This week, it has been in the news that the Italian Deputy Prime Minister and Minister of Economic Development, Labour and Social Policies, Luigi Di Maio and his colleague Italian Deputy Prime Minister and Minister of the Interior, Matteo Salvini have accused the French government of causing the migration crisis (mass migration from Africa to Europe) by creating extreme poverty in Africa.

The serious allegations from the Italian national authorities brings to the fore the events of the colonial era and the ongoing savagery of the commonwealth of Africa, which formally kicked off during the Berlin Conference in the 19 century.

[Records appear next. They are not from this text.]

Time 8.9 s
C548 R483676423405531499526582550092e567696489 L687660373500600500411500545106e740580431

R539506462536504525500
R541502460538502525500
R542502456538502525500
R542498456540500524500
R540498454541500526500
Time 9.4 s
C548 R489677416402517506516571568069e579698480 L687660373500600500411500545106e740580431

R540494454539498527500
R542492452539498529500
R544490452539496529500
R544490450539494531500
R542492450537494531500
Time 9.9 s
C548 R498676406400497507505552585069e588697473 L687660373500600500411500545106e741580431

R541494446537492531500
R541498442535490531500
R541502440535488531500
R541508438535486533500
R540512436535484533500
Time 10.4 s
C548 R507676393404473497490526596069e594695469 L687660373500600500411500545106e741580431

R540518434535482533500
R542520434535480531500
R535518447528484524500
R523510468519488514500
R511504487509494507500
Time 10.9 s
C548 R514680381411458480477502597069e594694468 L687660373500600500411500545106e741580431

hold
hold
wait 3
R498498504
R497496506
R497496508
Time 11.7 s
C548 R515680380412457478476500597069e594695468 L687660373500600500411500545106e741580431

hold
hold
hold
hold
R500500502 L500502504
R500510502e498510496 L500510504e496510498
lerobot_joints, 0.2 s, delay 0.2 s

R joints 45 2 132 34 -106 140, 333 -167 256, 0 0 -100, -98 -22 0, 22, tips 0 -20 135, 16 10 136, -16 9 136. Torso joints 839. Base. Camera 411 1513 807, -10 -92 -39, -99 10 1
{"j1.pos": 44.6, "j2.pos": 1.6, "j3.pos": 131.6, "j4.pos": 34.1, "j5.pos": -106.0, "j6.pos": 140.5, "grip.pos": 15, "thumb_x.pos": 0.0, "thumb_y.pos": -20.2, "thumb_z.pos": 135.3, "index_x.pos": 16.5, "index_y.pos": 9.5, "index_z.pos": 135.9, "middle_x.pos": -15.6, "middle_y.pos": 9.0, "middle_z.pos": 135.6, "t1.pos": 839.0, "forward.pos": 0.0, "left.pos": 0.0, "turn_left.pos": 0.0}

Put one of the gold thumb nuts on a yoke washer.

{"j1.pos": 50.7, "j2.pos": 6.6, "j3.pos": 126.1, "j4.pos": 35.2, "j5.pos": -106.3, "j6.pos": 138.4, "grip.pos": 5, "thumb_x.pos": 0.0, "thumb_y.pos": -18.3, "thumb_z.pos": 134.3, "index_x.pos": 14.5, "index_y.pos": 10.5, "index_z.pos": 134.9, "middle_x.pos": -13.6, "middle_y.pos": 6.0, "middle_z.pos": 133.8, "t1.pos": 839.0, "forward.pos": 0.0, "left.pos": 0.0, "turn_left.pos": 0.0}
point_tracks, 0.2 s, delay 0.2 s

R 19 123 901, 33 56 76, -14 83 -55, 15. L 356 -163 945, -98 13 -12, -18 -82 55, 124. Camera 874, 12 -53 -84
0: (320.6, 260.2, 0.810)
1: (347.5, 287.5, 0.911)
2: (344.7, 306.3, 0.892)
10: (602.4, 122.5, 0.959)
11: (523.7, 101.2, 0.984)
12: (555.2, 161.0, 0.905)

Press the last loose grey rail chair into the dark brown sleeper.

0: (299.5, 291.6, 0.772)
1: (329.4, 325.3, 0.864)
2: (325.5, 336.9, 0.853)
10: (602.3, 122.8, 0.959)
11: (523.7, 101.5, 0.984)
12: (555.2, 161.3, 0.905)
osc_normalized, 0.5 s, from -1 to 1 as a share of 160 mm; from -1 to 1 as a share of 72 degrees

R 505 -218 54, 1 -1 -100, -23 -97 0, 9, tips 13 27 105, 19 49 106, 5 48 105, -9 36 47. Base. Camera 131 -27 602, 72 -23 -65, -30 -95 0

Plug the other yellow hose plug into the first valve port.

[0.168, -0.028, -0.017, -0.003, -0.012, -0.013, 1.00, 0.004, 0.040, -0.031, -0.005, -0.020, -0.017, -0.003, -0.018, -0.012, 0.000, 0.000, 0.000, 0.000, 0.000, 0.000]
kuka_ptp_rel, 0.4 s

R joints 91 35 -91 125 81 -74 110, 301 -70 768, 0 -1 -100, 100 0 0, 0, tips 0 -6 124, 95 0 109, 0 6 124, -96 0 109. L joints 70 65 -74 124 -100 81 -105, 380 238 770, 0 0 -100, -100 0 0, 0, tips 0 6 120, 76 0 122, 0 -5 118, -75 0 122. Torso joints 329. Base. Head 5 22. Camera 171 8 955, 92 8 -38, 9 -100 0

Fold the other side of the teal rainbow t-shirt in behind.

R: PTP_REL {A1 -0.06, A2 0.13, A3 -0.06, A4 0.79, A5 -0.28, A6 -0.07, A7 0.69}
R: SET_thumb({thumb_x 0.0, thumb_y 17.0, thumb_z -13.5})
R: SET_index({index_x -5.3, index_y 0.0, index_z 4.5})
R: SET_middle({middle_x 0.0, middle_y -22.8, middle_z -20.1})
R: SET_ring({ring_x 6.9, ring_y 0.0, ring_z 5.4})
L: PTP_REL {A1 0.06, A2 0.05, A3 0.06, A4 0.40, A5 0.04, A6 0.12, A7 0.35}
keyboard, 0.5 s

For your reading pleasure, we bring an article on the Berlin Conference by Matt Rosenberg, who was an adjunct professor of geography at California State University, Sacramento, a city planning and GIS intern for local government, and is a former newspaper columnist. He studied at the University of California, Davis and California State University, Northridge.



Updated September 24, 2018. (ThoughtCo): ‘The Berlin Conference of 1884-1885 to Divide Africa: The Colonization of the Continent by European Powers’ By Matt Rosenberg.

“The Berlin Conference was Africa’s undoing in more ways than one. The colonial powers superimposed their domains on the African continent. By the time independence returned to Africa in 1950, the realm had acquired a legacy of political fragmentation that could neither be eliminated nor made to operate satisfactorily.”

PURPOSE OF THE BERLIN CONFERENCE

In 1884 at the request of Portugal, German chancellor Otto von Bismark called together the major western powers of the world to negotiate questions and end confusion over the control of Africa. Bismark appreciated the opportunity to expand Germany’s sphere of influence over Africa and desired to force Germany’s rivals to struggle with one another for territory.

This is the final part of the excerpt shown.